Difficulty in communicating.

I am trying to put it mildly but you can guess what lies behind. He is very P-A and I suspect he has borderline personality disorder and is depressed to some degree.

I don't want to wait for the 2 year period but I want to keep it friendly for our daughter's sake. He moved out on the 02/11 and I am just giving it a bit of time for him to feel stronger before `i serve the papers. He really struggled with the idea of separating.

marivotix Fri 21-Nov-14 15:36:47

I am starting also the divorce petition and I am unsure on how to put the reasons for the unreasonable behaviour. I started doing it but after reading the messages here I am not sure if I am explaining too much. I am going to write what I have done so far and I will appreciate any help:

- There have been considerable difficulties in the marriage since January 2013 due our cultural and religious differences (Muslim/Christian), leading to unbearable discussions and fights and making our living together really stressful, not the ideal atmosphere for our child.
- Withdrawal of love and affection which upset me greatly. All love and affection have disappear by now. Barely any intimacy during all this time.
- We have nothing in common any more, no socialising together as couple or as a family, doing each of us our own plans.
-As result of our differences we found impossible to continue living together, so the respondent vacated permanently the matrimonial home on January 2014 since when we have lived entirely separated and apart.
- Since we living apart the situation is much better for both of us

marivotix Fri 21-Nov-14 15:37:07

thanks!!

tessy111 Mon 24-Nov-14 02:32:31

Message deleted by MNHQ. Here's a link to our Talk Guidelines.

Boomingmarvellous Sat 20-Dec-14 19:27:12

That is a bit wordy.

There isn't a lot if space to put stuff so numbered sentences are better and clearer. Also put how the respondents behaviour makes you feel. About 5 incidences should be enough.

1 the respondent is cold and distant towards me and does not participate in family life, this makes me feel isolated and lonely.
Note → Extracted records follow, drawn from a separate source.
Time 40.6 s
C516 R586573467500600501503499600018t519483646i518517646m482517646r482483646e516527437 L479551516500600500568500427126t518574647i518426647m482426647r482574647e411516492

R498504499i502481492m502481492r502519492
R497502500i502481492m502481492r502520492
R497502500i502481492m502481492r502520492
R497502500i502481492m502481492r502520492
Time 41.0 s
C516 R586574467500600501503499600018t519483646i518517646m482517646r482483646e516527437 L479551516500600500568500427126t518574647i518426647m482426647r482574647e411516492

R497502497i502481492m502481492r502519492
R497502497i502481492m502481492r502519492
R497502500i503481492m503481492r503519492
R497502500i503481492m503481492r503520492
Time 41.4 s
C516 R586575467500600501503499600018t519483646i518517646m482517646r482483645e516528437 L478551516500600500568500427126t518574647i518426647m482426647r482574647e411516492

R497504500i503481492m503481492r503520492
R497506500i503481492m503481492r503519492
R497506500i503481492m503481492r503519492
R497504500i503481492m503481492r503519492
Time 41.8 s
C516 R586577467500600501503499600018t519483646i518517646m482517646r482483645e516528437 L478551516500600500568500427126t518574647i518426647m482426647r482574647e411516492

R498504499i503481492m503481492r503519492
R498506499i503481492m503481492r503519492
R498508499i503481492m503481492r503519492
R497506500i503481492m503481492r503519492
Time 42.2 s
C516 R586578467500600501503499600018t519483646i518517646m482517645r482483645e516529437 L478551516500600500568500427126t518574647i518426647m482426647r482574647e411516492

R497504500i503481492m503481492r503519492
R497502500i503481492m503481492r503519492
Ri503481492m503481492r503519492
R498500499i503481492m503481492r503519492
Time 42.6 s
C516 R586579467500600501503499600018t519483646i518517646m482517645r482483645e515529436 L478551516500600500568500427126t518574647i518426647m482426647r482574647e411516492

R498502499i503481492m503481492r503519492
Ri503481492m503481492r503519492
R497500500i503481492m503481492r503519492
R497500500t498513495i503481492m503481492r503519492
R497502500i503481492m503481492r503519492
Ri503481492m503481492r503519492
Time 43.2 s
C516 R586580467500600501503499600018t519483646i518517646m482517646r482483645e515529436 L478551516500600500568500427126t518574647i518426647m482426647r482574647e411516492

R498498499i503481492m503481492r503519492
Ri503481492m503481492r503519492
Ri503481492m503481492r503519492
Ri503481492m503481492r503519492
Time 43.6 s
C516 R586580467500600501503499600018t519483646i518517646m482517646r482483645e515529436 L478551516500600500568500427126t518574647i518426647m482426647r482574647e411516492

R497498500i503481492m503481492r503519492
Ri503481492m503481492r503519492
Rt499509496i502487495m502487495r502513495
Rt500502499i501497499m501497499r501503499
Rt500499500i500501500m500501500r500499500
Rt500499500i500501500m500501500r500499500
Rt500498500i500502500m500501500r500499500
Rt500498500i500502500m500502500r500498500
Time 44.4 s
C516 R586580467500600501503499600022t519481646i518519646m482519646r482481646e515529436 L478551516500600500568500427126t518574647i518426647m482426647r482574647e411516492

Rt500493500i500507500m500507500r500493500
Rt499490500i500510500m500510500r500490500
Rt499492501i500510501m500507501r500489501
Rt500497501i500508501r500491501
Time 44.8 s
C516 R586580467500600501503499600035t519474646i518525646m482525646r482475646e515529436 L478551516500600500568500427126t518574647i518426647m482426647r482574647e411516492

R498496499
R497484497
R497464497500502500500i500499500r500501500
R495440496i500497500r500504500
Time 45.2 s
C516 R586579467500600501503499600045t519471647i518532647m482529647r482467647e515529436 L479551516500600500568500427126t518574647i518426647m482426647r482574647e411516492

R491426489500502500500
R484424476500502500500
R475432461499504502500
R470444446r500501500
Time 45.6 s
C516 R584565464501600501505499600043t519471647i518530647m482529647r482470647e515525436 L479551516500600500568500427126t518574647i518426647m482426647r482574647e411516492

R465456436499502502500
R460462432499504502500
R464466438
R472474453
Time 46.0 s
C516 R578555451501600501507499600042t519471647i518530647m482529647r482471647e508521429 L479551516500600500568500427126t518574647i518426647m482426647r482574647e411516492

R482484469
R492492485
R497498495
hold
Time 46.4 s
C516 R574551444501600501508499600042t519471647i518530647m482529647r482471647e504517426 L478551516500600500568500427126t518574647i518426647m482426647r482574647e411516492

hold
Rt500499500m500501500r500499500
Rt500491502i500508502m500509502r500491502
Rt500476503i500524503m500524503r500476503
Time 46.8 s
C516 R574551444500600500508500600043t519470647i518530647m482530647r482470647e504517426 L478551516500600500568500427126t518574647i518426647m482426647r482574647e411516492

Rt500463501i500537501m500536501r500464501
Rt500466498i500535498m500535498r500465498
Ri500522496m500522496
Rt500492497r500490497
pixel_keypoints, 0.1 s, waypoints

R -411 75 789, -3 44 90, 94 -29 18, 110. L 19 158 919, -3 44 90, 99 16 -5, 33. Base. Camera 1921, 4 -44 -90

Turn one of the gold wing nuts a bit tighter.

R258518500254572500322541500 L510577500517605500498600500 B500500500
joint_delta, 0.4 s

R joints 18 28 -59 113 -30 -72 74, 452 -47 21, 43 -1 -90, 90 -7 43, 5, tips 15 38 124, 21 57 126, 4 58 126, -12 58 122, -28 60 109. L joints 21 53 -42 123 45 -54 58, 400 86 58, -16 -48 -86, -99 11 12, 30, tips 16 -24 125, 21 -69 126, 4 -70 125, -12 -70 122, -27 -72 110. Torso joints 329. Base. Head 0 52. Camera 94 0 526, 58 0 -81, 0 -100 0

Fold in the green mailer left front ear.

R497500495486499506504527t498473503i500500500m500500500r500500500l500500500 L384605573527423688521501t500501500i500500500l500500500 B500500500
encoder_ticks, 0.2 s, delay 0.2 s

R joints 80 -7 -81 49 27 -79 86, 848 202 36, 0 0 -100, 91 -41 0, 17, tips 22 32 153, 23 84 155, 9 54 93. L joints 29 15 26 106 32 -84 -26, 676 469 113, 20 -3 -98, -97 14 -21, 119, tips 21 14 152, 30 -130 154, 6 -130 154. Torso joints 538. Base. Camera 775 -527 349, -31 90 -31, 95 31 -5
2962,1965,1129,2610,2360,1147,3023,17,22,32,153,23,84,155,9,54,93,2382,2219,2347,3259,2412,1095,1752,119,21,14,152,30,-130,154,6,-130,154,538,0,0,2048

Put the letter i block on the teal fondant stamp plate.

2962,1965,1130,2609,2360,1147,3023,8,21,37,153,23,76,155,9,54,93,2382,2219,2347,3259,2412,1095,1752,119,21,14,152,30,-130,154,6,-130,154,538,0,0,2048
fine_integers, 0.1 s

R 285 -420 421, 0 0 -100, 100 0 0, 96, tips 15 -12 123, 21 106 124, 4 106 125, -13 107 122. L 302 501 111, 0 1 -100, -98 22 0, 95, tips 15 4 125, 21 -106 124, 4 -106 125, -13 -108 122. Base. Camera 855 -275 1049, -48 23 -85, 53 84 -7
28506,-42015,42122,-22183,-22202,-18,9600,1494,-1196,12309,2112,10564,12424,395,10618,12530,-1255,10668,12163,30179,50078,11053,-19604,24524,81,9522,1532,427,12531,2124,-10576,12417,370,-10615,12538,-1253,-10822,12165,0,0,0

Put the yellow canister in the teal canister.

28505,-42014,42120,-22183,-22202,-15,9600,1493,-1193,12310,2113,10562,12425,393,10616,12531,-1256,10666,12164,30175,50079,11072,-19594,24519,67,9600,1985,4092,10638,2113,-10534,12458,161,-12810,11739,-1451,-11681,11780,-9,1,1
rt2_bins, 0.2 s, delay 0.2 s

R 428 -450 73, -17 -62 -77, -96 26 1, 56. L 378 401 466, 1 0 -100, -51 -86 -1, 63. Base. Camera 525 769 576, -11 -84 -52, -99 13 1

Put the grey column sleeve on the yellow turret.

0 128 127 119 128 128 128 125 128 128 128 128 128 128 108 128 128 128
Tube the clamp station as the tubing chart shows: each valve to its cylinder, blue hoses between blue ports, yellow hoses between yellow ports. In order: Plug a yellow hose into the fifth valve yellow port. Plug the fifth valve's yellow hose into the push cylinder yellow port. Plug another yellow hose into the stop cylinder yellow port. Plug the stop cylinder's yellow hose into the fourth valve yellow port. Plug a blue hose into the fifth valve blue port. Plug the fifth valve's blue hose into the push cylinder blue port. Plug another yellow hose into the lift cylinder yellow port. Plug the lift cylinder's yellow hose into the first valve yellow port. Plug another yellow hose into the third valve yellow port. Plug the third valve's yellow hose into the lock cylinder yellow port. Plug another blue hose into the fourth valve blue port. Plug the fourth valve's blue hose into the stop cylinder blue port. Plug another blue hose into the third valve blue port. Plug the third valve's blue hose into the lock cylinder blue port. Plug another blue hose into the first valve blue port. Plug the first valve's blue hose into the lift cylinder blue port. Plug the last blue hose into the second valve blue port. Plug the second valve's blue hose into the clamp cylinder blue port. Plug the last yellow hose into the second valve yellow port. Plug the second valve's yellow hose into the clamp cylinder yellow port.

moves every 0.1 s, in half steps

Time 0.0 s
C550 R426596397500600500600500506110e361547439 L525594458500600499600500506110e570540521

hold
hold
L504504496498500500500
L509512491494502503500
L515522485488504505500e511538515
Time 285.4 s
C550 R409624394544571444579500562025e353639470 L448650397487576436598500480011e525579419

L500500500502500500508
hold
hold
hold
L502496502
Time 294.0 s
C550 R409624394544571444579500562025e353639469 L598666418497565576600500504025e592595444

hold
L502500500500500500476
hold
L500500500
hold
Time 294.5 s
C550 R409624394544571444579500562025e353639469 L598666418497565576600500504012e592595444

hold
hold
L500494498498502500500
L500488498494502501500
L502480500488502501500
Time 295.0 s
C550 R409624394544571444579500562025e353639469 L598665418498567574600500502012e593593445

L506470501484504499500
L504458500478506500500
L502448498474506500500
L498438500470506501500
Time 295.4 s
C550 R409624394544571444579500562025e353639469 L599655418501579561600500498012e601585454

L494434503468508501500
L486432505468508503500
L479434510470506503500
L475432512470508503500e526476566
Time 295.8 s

2 respondent checks my financial outgoings making me feel unable to buy essential items. I feel controlled

3 respondent spends an unreasonable amount of the family finances on his hobbies and buying electronic equipment making me resentful of his extravagance.

Etc. ........

Worked for me!

Boomingmarvellous Sat 20-Dec-14 19:29:32

You can get it for yourself for £430 and ask the court to get half the costs from him. Intelligent divorce has a step by step 'how to fill in the paperwork' page!